Statistics. Categorical baseline characteristics were summarized using counts and proportions, and continuous characteristics were summarized using mean and SD.

Participants were categorized according to the presence of one or more “older organs,” and the combinations of participants with different “older” organs were enumerated using an UpSet plot. Inter-organ age gap correlations were assessed with pairwise Spearman correlations using continuous organ age gaps.
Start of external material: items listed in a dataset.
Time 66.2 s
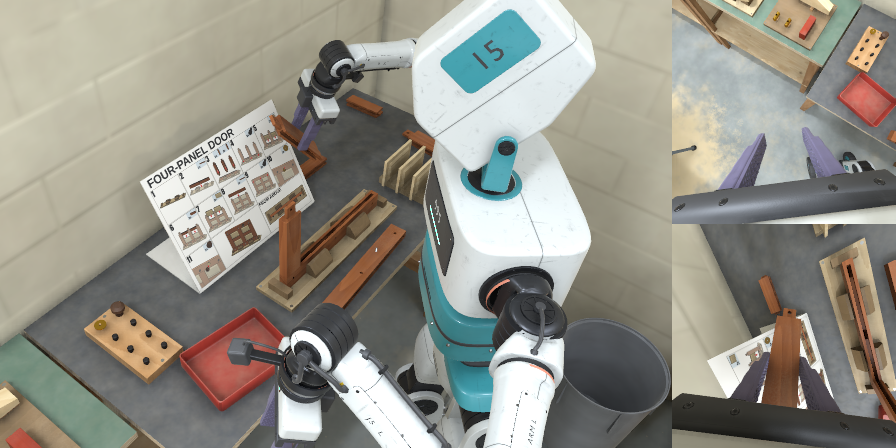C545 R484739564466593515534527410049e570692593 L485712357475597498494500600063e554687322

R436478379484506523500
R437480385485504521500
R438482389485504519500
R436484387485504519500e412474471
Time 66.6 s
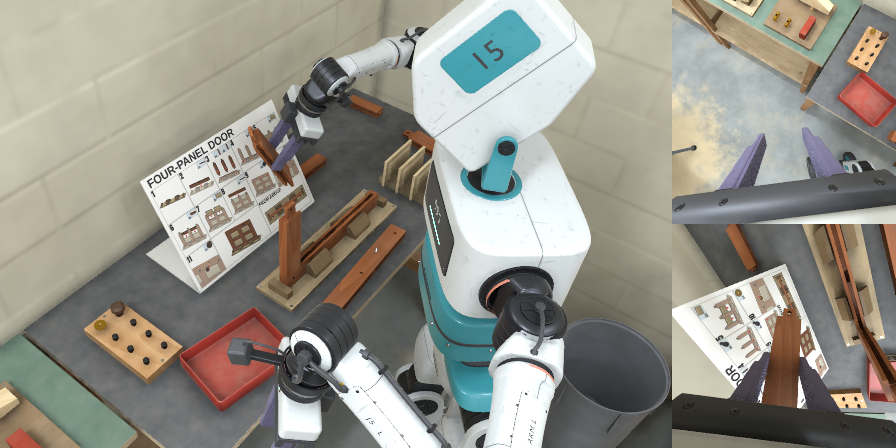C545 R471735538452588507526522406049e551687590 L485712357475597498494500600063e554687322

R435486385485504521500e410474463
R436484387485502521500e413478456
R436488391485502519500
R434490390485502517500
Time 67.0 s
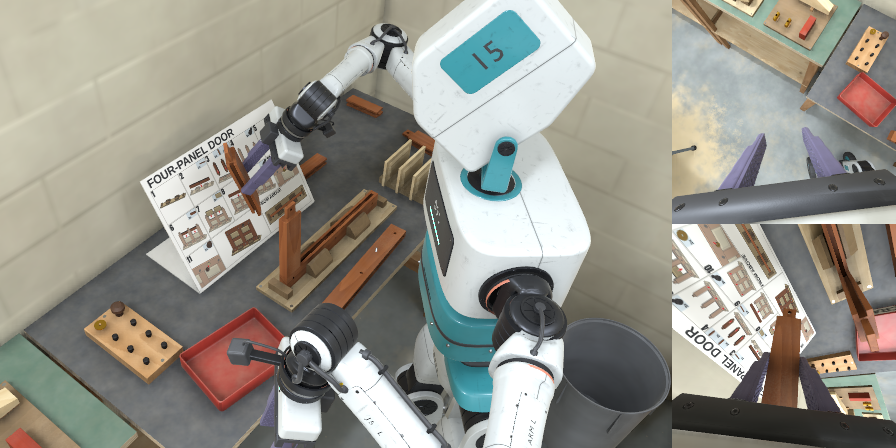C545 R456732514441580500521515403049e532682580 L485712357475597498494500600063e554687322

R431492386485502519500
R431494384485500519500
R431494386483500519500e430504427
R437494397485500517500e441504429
To identify organ aging signatures, participants were clustered by greedy minimization of intra-cluster organ age gap variances (Ward’s linkage method), revealing 3 distinct clusters. Participant characteristics for each cluster, as well as the mean and SD of individual organ age gaps, were reported. Differences in these characteristics across the 3 clusters was assessed either using χ² tests for binary variables or analysis of variance (ANOVA) tests for continuous variables. Cox proportional hazards models were implemented to assess differences in risks for cancer, CHD, ESKD, HF, infection, stroke, and mortality by categorical organ age gap and organ age cluster. Participants were followed from visit 2 until the event occurred, death, withdrawal from the study, or administrative censoring on December 31, 2020. Cancer outcomes were censored on December 31, 2015. Each model was adjusted for baseline age, sex, race and study-center combinations, smoking status, eGFR_Cr-Cys, diabetes, SBP, CHD, HF, stroke, anti-HTN medication status, total cholesterol, and BMI. Associations were determined to be significant using a Bonferroni correction for the number of comparisons (e.g., P < 0.05/77, where 77 = no. of organs × no. of diseases). To further investigate whether there were associations between individual organ-specific gaps with the corresponding cancer type, a similar analysis was used to assess longitudinal associations between index exam (visit 2) organ age gaps and each of the 13 different types of cancers considered, with significance being defined as having a P value of less than 0.05/13¹¹ (<3.5 × 10^–4). To evaluate the proteins associated with organ age cluster, we used a P value of less than 0.05/4955 proteins. The top 100 proteins were entered into the STRNG Core Data Resource to visualize protein-protein association networks (60). Gene set enrichment analyses were performed to evaluate for over-representation of members of predefined gene sets by Gene Ontology, KEGG, and Reactome. A Benjamini-Hochberg adjusted P value of less than 0.05 for gene set enrichment was considered statistically significant.

Study approval. All participants provided written informed consent, and the institutional review boards at each study site approved the study, and the ARIC study was reviewed and approved by the Johns Hopkins University Institutional Review Board.

Data availability. Underlying data, including proteomics data, are accessible through NIH’s BioLINCC and by dbGaP (phs000280.v3.p1) as per NIH sharing policy in a future data freeze. Pre-existing data access policies for each of the parent cohort studies specify that research data requests can be submitted to each steering committee; these will be promptly reviewed for confidentiality or intellectual property restrictions and will not unreasonably be refused. Please refer to the data sharing policies of these studies. Individual level patient or protein data may further be restricted by consent, confidentiality or privacy laws/considerations. These policies apply to both clinical and proteomic data. Values for all data points in graphs are reported in the Supporting Data Values file.